Average Coverage Differential shall be expressed as a percentage, and shall be
rounded to the nearest one-hundredth of a percentage point.
"BACK UP SERVICER TRIGGER EVENT" shall mean, with respect to Series
2003-1, any event specified in SECTION 7.03 of this Series Supplement.

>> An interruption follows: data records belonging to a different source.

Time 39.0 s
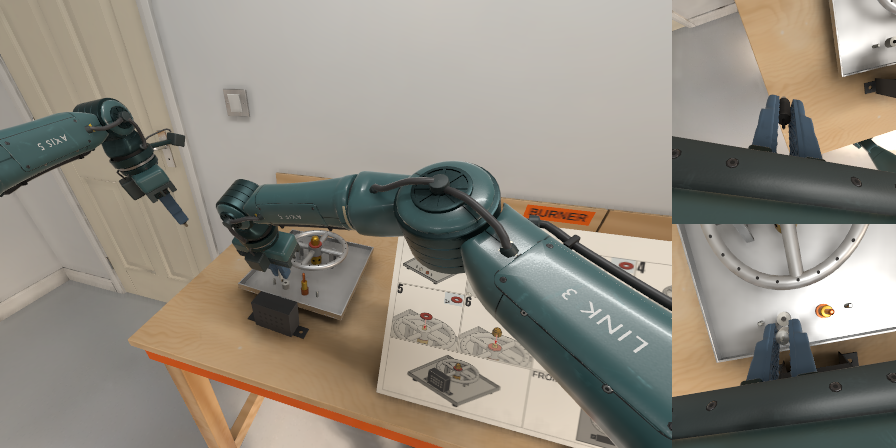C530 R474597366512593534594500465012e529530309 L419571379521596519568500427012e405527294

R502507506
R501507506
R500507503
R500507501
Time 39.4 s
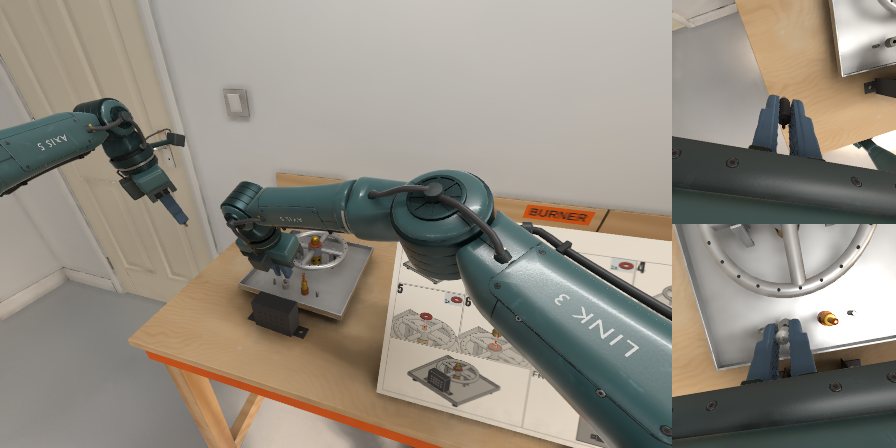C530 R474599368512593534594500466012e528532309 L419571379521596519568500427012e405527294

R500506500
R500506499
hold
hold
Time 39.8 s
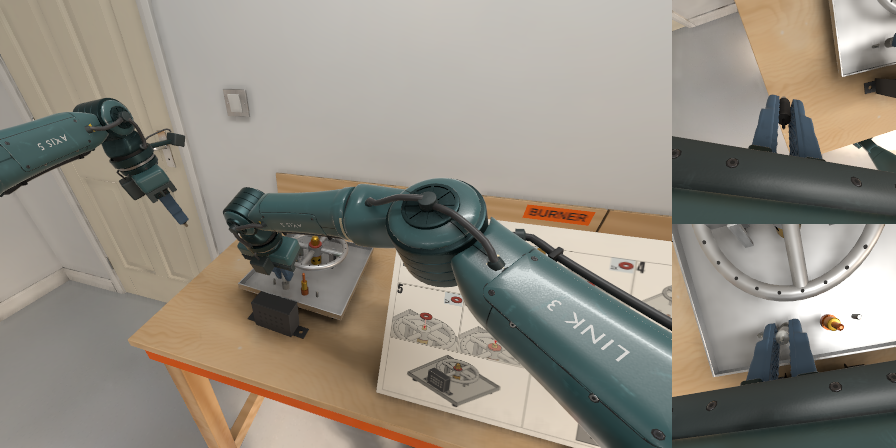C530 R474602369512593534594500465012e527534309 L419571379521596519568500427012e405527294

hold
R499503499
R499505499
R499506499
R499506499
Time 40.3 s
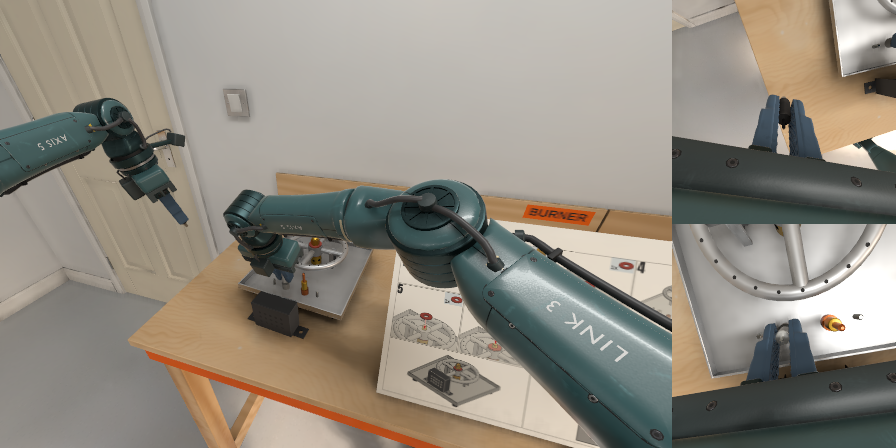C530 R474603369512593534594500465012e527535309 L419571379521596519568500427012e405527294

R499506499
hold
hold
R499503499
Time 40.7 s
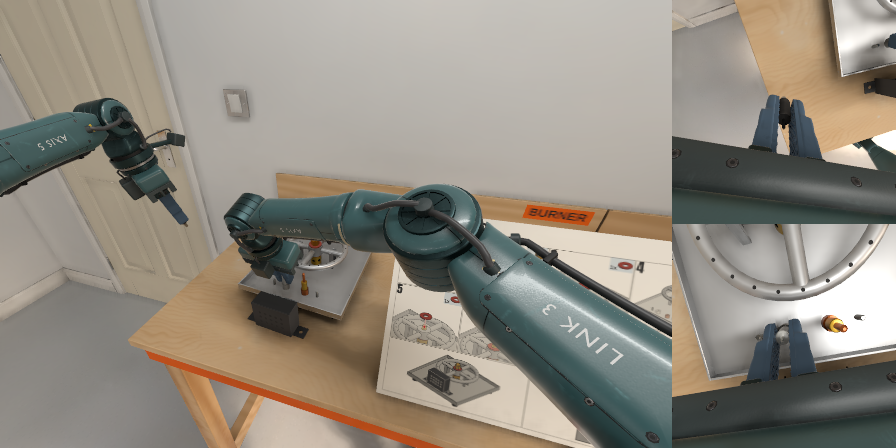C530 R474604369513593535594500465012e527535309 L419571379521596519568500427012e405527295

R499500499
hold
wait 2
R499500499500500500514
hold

"BUSINESS DAY" shall mean, with respect to Series 2003-1, any day
other than a Saturday, a Sunday, or a day on which banking institutions in
New
York,
New York, Chicago, Illinois, or the city in which the Corporate Trust
Office is located, or in connection with the determination of LIBOR, London,
England, are authorized or obligated by law or executive order to be closed or
remain closed.
"CERTIFICATEHOLDER CHARGE-OFF" shall have the meaning specified in
SECTION 4.06.
"CLASS A CERTIFICATE RATE" shall mean the interest rate on the Class A
Certificates, which shall equal 1.41313% for the Initial Distribution Period and
for each Distribution Period thereafter will equal LIBOR as of the related LIBOR
Determination Date plus 0.30%.
"CLASS A CERTIFICATEHOLDER CHARGE-OFF" shall have the meaning
specified in SECTION 4.06.
"CLASS A CERTIFICATEHOLDERS" shall mean the holders of Class A
Certificates.
"CLASS A CERTIFICATES" shall mean any one of the certificates executed
by the Seller and authenticated by the Master Trust Trustee, substantially in
the form of EXHIBIT A-1.
"CLASS A INITIAL INVESTED AMOUNT" shall mean $200,000,000.
"CLASS A INVESTED AMOUNT" shall mean, with respect to any Distribution
Date, an amount (which shall never be less than zero) equal to the Class A
Initial Invested Amount, MINUS the sum of (a) the aggregate amount of payments
of principal in respect of the Class A Certificates made to Class A
Certificateholders on or prior to such Distribution Date, (b) the aggregate
amount of Class A Certificateholder Charge-Offs not reimbursed pursuant to
SECTION 4.04(a)(v) on or prior to such Distribution Date, and (c) the aggregate
amount of Class A Principal Account Losses on or prior to such Distribution
Date.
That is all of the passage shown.